As I have stated, with regard to the similar material printed in the ‘Sunday World’ edition of 19th October, 2009, this is a clear reference to the proceedings brought by CAB under the Proceeds of Crime Act 1996, which proceedings were held in camera.

23. Affidavits were sworn on behalf of the respondents to this motion. An affidavit was filed by Colin MacGinty, Editor of the ‘Sunday World’ newspaper who says that he makes the affidavit on behalf of himself and with the authority of Sunday Newspapers Ltd. trading as ‘Sunday World’, and on behalf of its crime editor, Paul Williams. Ms. Chenile Keogh, the Managing Director of Merlin Books Ltd., has sworn an affidavit on behalf of the publishers of the book, ‘Crime Wars’. The affidavits do not refer to the role of Independent News and Media plc. who are the first named respondents to the motion and I will hear counsel on this issue in due course.
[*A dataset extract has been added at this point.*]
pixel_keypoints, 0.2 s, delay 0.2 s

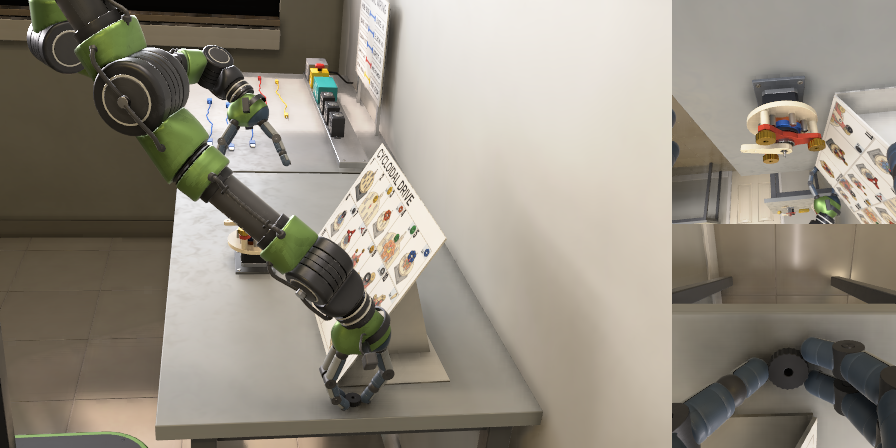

24. With the exception of Merlin Publishing, I am satisfied that the respondents are individuals or media organs who would be familiar with the role of the Criminal Assets Bureau and its procedures. As for Merlin Publishing, they have a duty to inform themselves on the law when they are publishing material such as that which is to be found in the book, ‘Crime Wars’. All of the respondents must be deemed to have knowledge of the provisions of the 1996 Act. I am satisfied that the respondents either knew that the CAB matters on which they reported had been held in camera, or were reckless in not establishing the correct position. No one who is regularly involved in investigating or publishing information about criminal activity in this State, could fail to be aware, in a general way, of the workings of the Bureau. I am quite satisfied, in the circumstances, that the respondents have been guilty of a criminal contempt and I will hear counsel on the position concerning Independent News and Media plc. and I will also give counsel an opportunity to address me before I decide what sanction to impose.